Keywords: Key words: Aromatic amino acids ; Chorismate synthase ; Flavin reductase ; Shikimate pathway

Source: Springer Online Journal Archives 1860-2000

Topics: Biology

Notes: Abstract. Chorismate synthase, the seventh enzyme in the shikimate pathway, catalyzes the transformation of 5-enolpyruvylshikimate 3-phosphate to chorismate which is the last common precursor in the biosynthesis of numerous aromatic compounds in bacteria, fungi and plants. The enzyme has an absolute requirement for reduced FMN as a cofactor, although the 1,4-anti elimination of phosphate and the C(6proR)-hydrogen does not involve a net redox change. The role of the reduced FMN in catalysis has long been elusive. However, recent detailed kinetic and bioorganic approaches have fundamentally advanced our understanding of the mechanism of action, suggesting an initial electron transfer from tightly bound reduced flavin to the substrate, a process which results in C—O bond cleavage.
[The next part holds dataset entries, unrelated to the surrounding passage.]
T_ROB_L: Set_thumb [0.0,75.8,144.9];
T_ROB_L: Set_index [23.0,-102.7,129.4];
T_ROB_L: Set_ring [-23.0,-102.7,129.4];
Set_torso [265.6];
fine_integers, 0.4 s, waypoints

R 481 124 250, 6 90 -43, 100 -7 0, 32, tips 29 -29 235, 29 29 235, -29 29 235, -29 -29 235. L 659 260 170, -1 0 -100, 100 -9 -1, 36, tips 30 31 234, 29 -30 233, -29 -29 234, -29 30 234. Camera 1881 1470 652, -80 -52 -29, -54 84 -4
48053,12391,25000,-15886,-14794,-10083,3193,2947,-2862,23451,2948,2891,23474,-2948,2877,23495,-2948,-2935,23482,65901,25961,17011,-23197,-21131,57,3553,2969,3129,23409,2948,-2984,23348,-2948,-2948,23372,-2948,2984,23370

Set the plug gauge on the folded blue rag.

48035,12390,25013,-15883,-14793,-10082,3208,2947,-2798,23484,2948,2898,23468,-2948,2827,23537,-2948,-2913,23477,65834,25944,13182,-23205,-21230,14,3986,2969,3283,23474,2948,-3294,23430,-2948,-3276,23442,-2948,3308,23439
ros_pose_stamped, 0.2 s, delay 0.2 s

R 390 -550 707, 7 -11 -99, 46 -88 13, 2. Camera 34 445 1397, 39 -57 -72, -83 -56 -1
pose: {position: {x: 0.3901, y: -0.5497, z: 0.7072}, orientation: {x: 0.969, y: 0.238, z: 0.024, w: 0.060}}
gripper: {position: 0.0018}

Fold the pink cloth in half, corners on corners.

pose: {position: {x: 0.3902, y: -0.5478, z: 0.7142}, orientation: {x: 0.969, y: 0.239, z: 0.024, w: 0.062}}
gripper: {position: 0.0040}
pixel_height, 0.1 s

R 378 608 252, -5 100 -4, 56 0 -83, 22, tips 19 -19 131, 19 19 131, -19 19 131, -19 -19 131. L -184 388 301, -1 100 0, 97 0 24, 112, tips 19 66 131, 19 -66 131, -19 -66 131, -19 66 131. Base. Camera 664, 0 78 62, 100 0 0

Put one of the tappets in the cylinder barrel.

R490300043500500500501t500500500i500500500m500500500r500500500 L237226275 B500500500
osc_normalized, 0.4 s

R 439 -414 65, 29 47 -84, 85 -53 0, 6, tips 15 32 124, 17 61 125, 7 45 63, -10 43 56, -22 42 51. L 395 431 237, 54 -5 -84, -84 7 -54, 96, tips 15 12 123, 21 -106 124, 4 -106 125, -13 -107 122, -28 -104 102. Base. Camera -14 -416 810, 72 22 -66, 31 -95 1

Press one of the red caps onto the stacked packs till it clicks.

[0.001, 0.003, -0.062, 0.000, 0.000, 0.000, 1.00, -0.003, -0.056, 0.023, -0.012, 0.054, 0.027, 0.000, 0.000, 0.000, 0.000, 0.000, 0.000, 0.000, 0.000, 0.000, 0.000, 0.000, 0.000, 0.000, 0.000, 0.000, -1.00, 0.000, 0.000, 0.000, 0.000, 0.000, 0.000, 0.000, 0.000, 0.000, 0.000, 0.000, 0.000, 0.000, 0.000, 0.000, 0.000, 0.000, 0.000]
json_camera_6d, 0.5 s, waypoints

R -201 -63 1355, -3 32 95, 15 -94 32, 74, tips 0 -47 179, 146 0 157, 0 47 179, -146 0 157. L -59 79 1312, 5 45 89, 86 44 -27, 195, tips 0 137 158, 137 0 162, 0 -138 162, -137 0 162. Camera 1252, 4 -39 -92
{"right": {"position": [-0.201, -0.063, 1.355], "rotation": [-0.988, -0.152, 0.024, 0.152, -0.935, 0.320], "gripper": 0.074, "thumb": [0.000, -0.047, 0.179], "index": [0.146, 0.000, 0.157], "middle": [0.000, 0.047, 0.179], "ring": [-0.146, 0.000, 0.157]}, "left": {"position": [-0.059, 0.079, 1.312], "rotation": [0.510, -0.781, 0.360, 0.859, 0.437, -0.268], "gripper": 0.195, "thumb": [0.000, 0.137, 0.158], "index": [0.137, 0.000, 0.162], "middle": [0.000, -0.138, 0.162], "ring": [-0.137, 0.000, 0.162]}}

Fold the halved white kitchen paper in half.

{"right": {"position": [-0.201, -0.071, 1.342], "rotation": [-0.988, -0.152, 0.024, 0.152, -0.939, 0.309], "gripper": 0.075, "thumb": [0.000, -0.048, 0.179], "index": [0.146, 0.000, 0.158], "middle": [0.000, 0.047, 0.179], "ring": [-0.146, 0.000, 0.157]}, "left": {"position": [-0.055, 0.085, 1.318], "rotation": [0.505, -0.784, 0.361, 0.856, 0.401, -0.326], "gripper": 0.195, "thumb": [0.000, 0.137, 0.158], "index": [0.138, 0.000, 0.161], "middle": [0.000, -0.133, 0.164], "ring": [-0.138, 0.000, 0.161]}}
Studies on chorismate synthases from bacteria, fungi and plants revealed that in these organisms the reduced FMN cofactor is made available in different ways to chorismate synthase: chorismate synthases in fungi – in contrast to those in bacteria and plants – carry a second enzymatic activity which enables them to reduce FMN at the expense of NADPH. Yet, as shown by the analysis of the corresponding genes, all chorismate synthases are derived from a common ancestor. However, several issues revolving around the origin of reduced FMN, as well as the possible regulation of the enzyme activity by means of the availability of reduced FMN, remain poorly understood. This review summarizes recent developments in the biochemical and genetic arena and identifies future aims in this field.